There are numerous secondary products from the cod, the most valuable being the cod liver oil. The livers of the fish are exposed to a jet of superheated steam which destroys the liver cells and causes the small drops of oil to run together. The roe are salted and sent to France to be used for bait in the sardine fisheries.

In the matter of the handicraft industries carried on in the homes, Norway has long taken high rank. As early as the ninth century her artisans were skilled in the manufacture of arms, farming implements, and boats, and her women in cloth weaving and embroidery. During recent times the ease and cheapness with which foreign products could be obtained caused a marked decline in home industries; but at the present moment an effort is being made to rehabilitate them through a national domestic industry association, organized in 1891, which has taken up the manufacture of hand-carved articles, sheath-knives, skis, sledges, and woven and embroidered woolen and linen goods after the old Norwegian patterns.

The manufacture of lumber and wooden ware is one of the leading industrial pursuits. With the exception of the two most northern counties, practically every section of the country is represented by sawmills and planing mills. Ship-building in recent times has attained considerable importance, and the manufacture of paper of the chemical wood-pulp variety has become one of the leading industries. There are a few cloth, rope, and jersey mills at Bergen and Christiania, but the textile industries of Norway are relatively unimportant. On the other hand, leather, India rubber, glass, metal, and chemical industries have become important of late years.

Norway is not rich in mineral products. The combined mining industries do not yield more than two million dollars a year, and they furnish employment to less than four thousand men. The Kongsberg silver mines have been operated for more than three hundred years, but the recent fall in the price of silver has reduced the output. The copper mines at Rorös have been operated for two hundred and fifty years, and there are less important copper mines in Nordland, Telemarken, and the Hardanger. There are iron mines at Arendal and elsewhere, but the rise in the cost of charcoal, due to the scarcity of wood, has greatly crippled the iron industry. There are important soapstone quarries in the Gudbransdal and the Trondhjem basin; green colored slate in the Valders and at Vossevangen; and granite, syenite, and porphyry in many parts of the country.

Measured by population and national wealth, the commerce of Norway is relatively important, due in a large measure to her enormous merchant marine and the efficiency of her hardy seamen. Relatively to the population of the country, Norway has the largest merchant fleet in the world, and in the matter of steamships and sailing vessels she is surpassed only by three countries—Great Britain, Germany, and the United States. Not only is her fleet large, but her service is efficient. Norwegian seamen the world over are esteemed for ability and honesty, inspiring all commercial nations with confidence that goods carried in Norse bottoms will be carefully and conscientiously treated; and her seamen are everywhere sought to man foreign vessels.

In industries, the Swedes excel in the manufacture of iron.
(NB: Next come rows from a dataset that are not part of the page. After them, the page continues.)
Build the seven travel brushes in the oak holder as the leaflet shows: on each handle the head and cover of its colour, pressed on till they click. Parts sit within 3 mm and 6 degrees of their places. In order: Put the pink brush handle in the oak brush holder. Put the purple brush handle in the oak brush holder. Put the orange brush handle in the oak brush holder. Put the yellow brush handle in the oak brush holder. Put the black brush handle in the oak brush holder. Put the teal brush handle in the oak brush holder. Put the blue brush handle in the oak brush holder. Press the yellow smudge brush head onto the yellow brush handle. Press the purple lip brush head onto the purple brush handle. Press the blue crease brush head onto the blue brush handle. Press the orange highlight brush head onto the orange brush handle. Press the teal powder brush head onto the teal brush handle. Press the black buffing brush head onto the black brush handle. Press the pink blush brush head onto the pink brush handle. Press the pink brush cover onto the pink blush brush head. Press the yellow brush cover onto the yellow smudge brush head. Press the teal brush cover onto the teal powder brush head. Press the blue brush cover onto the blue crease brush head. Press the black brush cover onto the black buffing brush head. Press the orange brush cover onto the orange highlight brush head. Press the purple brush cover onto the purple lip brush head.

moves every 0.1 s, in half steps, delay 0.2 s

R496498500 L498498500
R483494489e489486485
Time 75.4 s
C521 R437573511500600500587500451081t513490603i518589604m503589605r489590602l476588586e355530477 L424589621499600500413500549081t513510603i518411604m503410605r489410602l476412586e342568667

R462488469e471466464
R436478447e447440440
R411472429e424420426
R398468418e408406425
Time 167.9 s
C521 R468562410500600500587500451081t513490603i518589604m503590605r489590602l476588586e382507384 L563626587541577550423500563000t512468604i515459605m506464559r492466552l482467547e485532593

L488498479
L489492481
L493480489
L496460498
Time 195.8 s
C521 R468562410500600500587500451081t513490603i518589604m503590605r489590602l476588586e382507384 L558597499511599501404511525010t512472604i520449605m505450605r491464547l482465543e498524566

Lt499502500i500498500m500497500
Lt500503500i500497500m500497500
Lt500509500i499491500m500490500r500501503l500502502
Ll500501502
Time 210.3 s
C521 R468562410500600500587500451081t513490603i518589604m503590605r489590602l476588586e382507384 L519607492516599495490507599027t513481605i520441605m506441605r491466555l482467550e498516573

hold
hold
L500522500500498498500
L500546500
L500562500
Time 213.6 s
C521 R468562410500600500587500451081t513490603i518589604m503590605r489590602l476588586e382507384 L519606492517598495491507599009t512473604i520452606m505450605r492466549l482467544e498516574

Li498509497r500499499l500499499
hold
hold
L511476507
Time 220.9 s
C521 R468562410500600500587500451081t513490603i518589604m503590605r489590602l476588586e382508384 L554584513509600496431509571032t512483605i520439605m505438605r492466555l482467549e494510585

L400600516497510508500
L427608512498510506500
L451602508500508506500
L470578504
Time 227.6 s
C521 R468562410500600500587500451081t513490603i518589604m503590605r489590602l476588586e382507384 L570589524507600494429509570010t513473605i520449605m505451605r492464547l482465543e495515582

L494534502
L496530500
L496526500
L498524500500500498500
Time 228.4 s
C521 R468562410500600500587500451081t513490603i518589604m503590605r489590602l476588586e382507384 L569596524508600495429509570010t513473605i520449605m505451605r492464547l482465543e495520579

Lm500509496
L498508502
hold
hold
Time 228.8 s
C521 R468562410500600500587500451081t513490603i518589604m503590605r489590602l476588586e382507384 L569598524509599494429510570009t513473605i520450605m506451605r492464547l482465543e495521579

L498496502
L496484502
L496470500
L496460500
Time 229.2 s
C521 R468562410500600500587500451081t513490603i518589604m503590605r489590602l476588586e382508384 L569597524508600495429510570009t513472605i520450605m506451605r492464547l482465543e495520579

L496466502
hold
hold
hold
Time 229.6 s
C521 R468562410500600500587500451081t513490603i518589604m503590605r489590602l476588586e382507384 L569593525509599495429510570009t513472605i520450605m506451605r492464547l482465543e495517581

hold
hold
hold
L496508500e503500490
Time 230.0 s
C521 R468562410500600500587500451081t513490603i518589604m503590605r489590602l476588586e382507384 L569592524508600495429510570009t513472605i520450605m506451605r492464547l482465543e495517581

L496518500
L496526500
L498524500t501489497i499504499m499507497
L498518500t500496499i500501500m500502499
To fully appreciate the value of this industry, one should visit Gefle, the most important shipping point on the eastern coast of Sweden. Here there is a fine harbor, with docks and warehouses owned by the government. From this port the ore from the mines of central Sweden is shipped to all parts of the world and handled by Brown hoisting machinery, which is made in Cleveland, Ohio—the same that you see on the ore docks at South Chicago and at Cleveland, Buffalo, Ashtabula, and other points on the Great Lakes where iron ore and coal are handled.

At Gefle, too, an annual industrial exposition is held, where you may see on exhibit all the utensils manufactured or used by the people—all kinds of machinery, tools, and implements, recent novelties in patents, weaving, wood-carving, and a large part of the exposition building is given up to beautiful articles in iron, in the manufacture of which we have said the Swedes excel.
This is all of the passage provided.